Look into Proviron. It improves mood and sex drive by bringing DHEA up, some worthwhile studies done on it with 25mg a day. Interestingly does not affect free test for guys not on TRT. Can also be used with HCG (go off the test) to create sperm for guys that become sterile on TRT.

Nice, I assume at that dose no AI required? HCG?

Been in your shoes …

Here is the usual response you will get:

  1. Check your E
  2. Check your prolactin
  3. Check Vit D and sHBG

I would add check DHT

I have only had a high libido when I was very young (and dumb) and took pro hormones that elevated my androgens like crazy while I took Arimistane (that bottomed out my E).

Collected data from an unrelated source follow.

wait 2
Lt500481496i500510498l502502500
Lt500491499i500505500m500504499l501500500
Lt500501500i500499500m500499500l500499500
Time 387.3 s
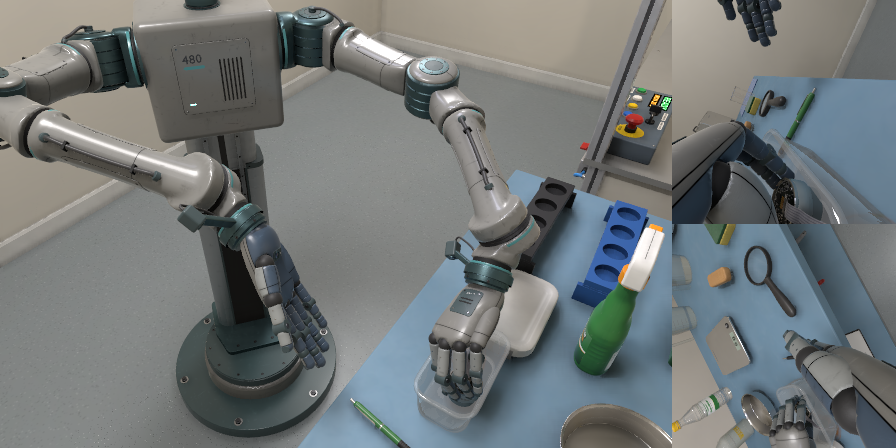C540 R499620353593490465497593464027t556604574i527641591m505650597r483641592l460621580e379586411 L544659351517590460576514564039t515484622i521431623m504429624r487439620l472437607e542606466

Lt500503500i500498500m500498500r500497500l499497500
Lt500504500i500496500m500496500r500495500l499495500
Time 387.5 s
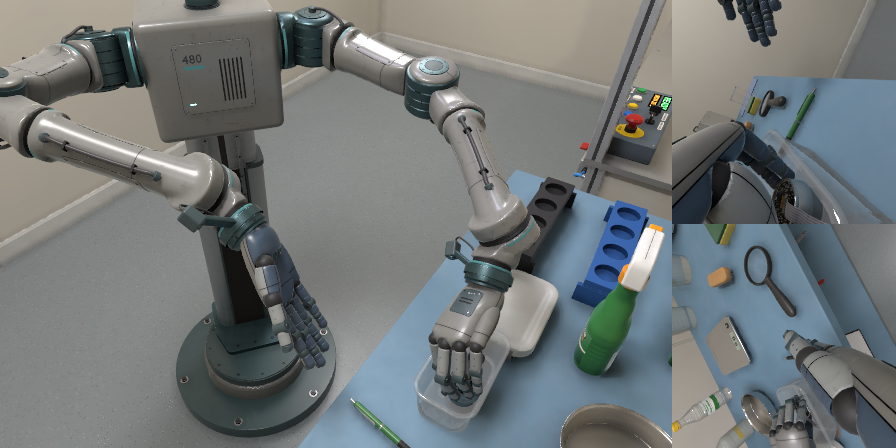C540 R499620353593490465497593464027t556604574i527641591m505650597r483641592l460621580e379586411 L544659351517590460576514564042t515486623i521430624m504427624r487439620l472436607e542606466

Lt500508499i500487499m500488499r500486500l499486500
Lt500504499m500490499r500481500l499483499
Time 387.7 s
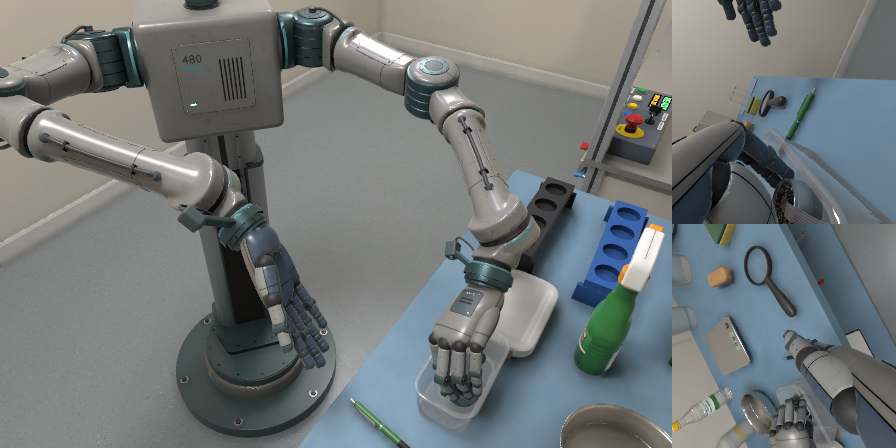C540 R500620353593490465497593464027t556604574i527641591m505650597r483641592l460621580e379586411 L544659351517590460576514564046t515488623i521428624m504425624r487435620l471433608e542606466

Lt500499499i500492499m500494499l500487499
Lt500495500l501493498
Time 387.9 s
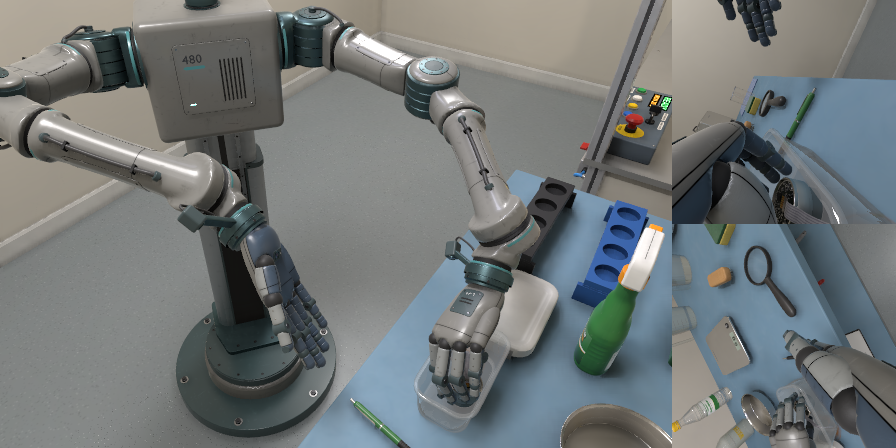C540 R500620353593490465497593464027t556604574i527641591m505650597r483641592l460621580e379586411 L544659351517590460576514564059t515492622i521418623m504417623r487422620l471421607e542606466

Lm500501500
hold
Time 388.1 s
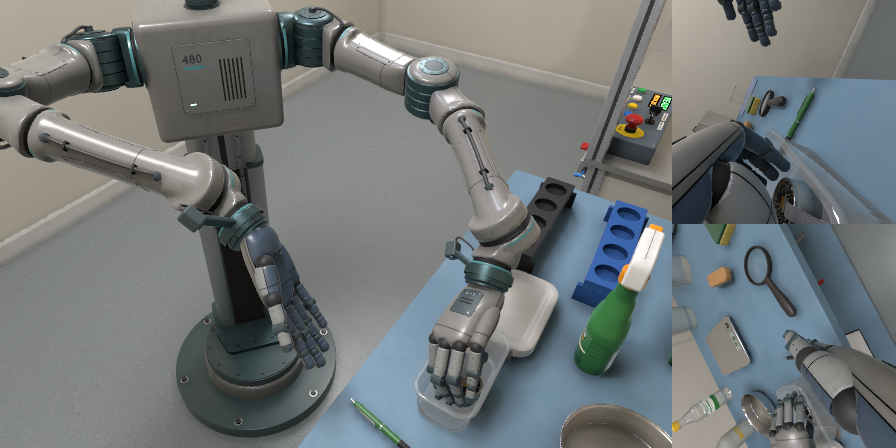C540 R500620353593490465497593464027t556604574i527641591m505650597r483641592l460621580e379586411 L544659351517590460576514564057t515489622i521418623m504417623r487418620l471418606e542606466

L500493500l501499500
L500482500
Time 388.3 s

My conclusion is I need a vast gap between my T and E for me to have a super high libido … but that’s my personal chemistry. Everyone is different.

I am going to try To run TRT with a very low dose mast or proviron. Some will say this is ill advised but I am going to start low and see how it works

Yeah just Solo T.

Interesting but I feel like at the very end he contradicts himself a bit, or am I wrong?

I realize that you posted this months ago, but what time of day do you inject, and are you still on this protocol?

Yes I still take it. I take it before bed. I reduced dose to 1.5iu as my IGF-1 was over range. Too much for a long term protocol can be a bad thing as wel.

Do you have naturally low igf, or just trying to optimize?

It can just also be too much androgens in general throwing your system into overdrive in where libido is no longer priority. Just my opinion.